Date of Report (Date of earliest event reported):  May 13, 2010
 
ZAGG Incorporated
(Exact name of registrant as specified in its charter)
 
Nevada
000-52211
20-2559624
(State or other jurisdiction of incorporation)
(Commission File Number)
(I.R.S. Employer Identification No.)

3855 South 500 West, Suite J
Salt Lake City, Utah
 
84115
(Address of principal executive offices)
(Zip Code)

Registrant’s telephone number, including area code:  (801) 263-0699

 
___________________________________________________
(Former name or former address, if changed since last report)

Check the appropriate box below if the Form 8-K filing is intended to simultaneously satisfy the filing obligation of the registrant under any of the following provisions:

[ ]
Written communications pursuant to Rule 425 under the Securities Act (17CFR 230.425)
   
[ ]
Soliciting material pursuant to Rule 14a-12 under the Exchange Act (17 CFR 240.14a-12)
   
[ ]
Pre-commencement communications pursuant to Rule 14d-2(b) under the Exchange Act (17 CFR 240.14d-2(b))
   
[ ]
Pre-commencement communications pursuant to Rule 13e-4(c) under the Exchange Act (17 CFR 240.13e-4(c))
 
 
 

 
 
SECTION 1 – REGISTRANT’S BUSINESS AND OPERATIONS
 
Item 1.01 Entry into a Material Definitive Agreement.
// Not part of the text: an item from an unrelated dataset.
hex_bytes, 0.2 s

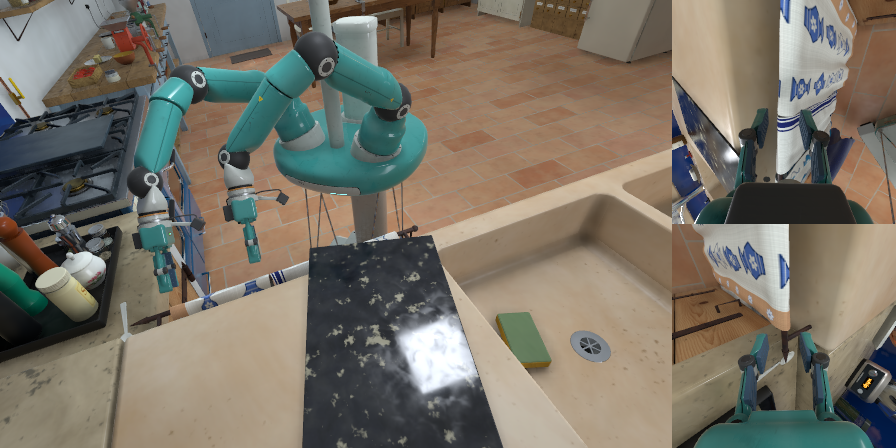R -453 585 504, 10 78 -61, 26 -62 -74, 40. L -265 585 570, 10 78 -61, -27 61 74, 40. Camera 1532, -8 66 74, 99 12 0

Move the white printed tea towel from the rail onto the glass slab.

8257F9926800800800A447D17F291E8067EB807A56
ZAGG Incorporated (the “Company”) entered into (i) a Loan Agreement dated May 13, 2010 (the “Loan Agreement”) with U.S. Bank National Association (“U.S. Bank”), and (ii) a Security Agreement dated May 13, 2010 with U.S. Bank (the “Security Agreement”) and related agreements described in the Loan Agreement and/or Security Agreement.

The Loan Agreement provides for revolving loans and other financial accommodations to or for the benefit of the Company of up to $5 million, to be used for working capital and other corporate purposes.  The Company’s obligations under the Loan Agreement and all related agreements are secured by all or substantially all of the Company’s assets.  The obligation of U.S. Bank to make advances under the Loan Agreement is subject to the conditions set forth in the Loan Agreement.
The Loan Agreement and the credit facility mature on May 13, 2011.

Advances under the Loan Agreement bear interest at LIBOR plus 2%.  The default rate of interest is 3% per annum over the otherwise applicable interest rate.  In addition to the accrual of interest at the default rate, in the event a payment is more than fifteen days past due, the Company shall pay a late fee equal to five percent of the missed payment.

Monthly payments of accrued interest shall be due and payable on the fifth day of each month, commencing with June 5, 2010, and continuing on the fifth day of each month thereafter.
At maturity, the entire outstanding principal balance, all remaining accrued and unpaid interest and all other amounts outstanding are be due and payable in full to U.S. Bank.

The Loan Agreement contains customary representations and warranties, certain affirmative and negative covenants as well as events that constitute events of default.  The occurrence of an event of default could result in the acceleration of the obligations under the Loan Agreement. The Loan Agreement requires the Company to maintain a fixed charge coverage ratio of no less than 1.25 to 1.00 measured quarterly on a trailing twelve month basis and a leverage ratio of no greater than 2.0 to 1.0 measured quarterly on a trailing twelve month basis.  The Loan Agreement’s affirmative covenants require the Company to, among other things, deliver its financial statements, comply with applicable laws, and maintain its taxes and insurance.  The Loan Agreement’s negative covenants limit or restrict the Company's ability to, among other things, refund indebtedness or fund a distribution to equity holders, grant liens, or consummate mergers or the sale of assets.  Certain of these covenants are subject to certain exceptions which are outlined in the Loan Agreement.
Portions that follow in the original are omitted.